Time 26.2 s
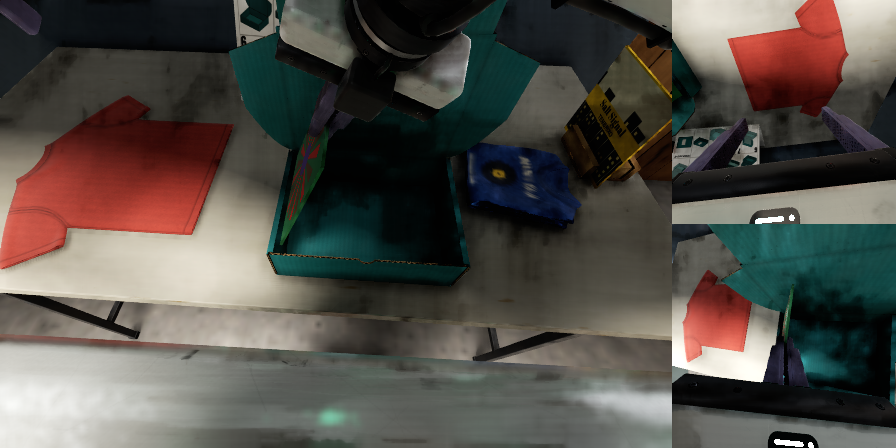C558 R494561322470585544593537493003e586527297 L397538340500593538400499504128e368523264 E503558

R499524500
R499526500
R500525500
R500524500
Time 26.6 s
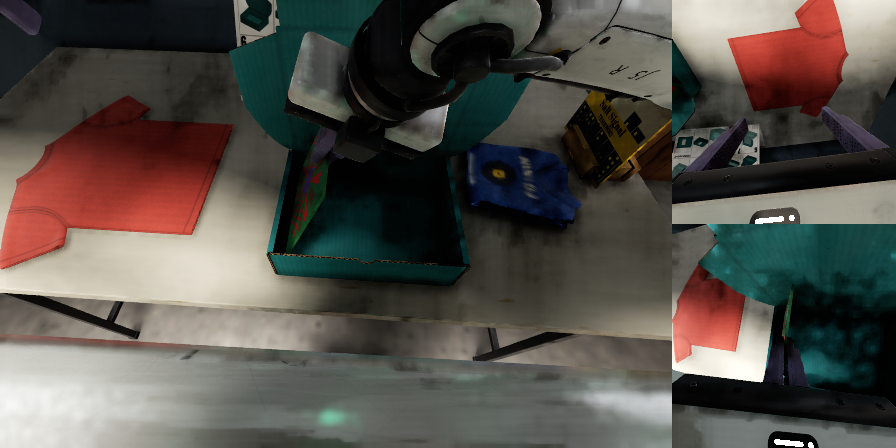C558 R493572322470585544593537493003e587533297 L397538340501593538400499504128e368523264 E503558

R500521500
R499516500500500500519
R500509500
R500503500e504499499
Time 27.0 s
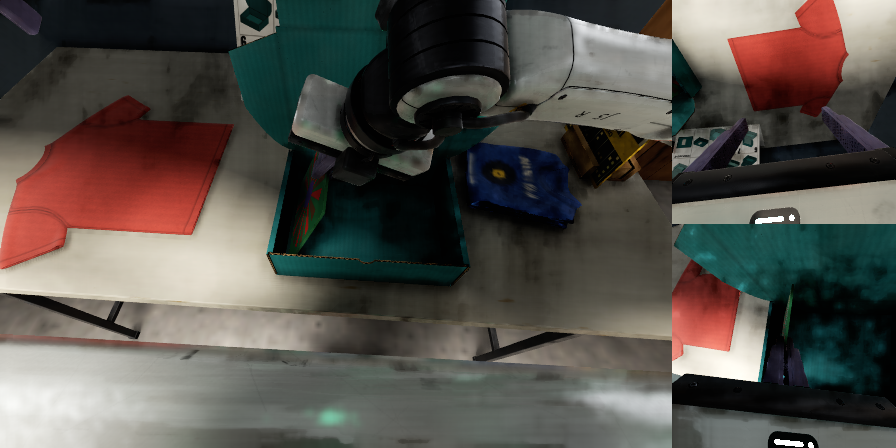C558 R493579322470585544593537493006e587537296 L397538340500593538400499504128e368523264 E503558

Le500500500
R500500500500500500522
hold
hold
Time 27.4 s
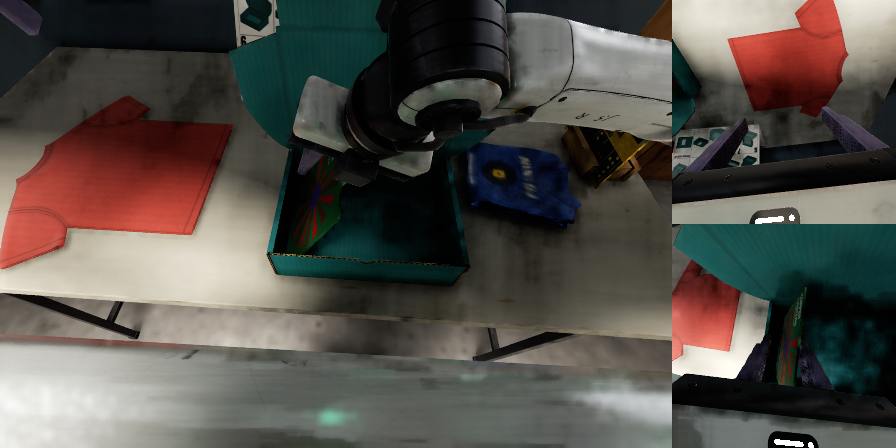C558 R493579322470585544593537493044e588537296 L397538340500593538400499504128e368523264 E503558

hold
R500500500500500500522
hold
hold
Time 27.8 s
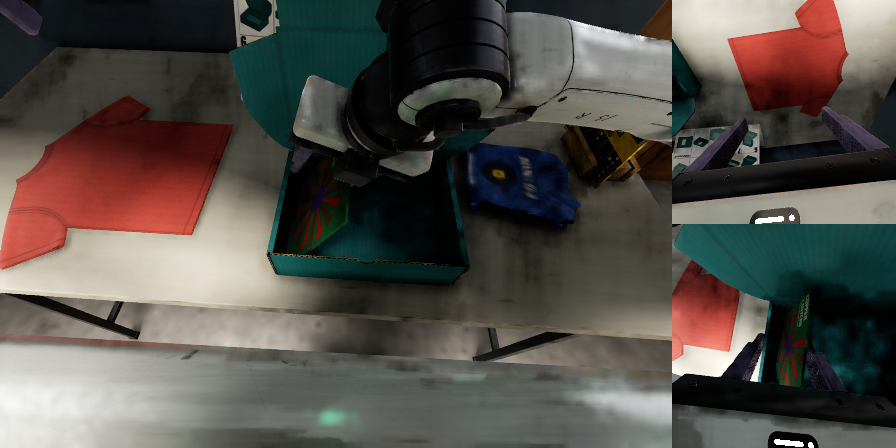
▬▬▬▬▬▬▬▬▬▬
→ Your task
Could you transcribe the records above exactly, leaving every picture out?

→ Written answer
Time 26.2 s
C558 R494561322470585544593537493003e586527297 L397538340500593538400499504128e368523264 E503558

R499524500
R499526500
R500525500
R500524500
Time 26.6 s
C558 R493572322470585544593537493003e587533297 L397538340501593538400499504128e368523264 E503558

R500521500
R499516500500500500519
R500509500
R500503500e504499499
Time 27.0 s
C558 R493579322470585544593537493006e587537296 L397538340500593538400499504128e368523264 E503558

Le500500500
R500500500500500500522
hold
hold
Time 27.4 s
C558 R493579322470585544593537493044e588537296 L397538340500593538400499504128e368523264 E503558

hold
R500500500500500500522
hold
hold
Time 27.8 s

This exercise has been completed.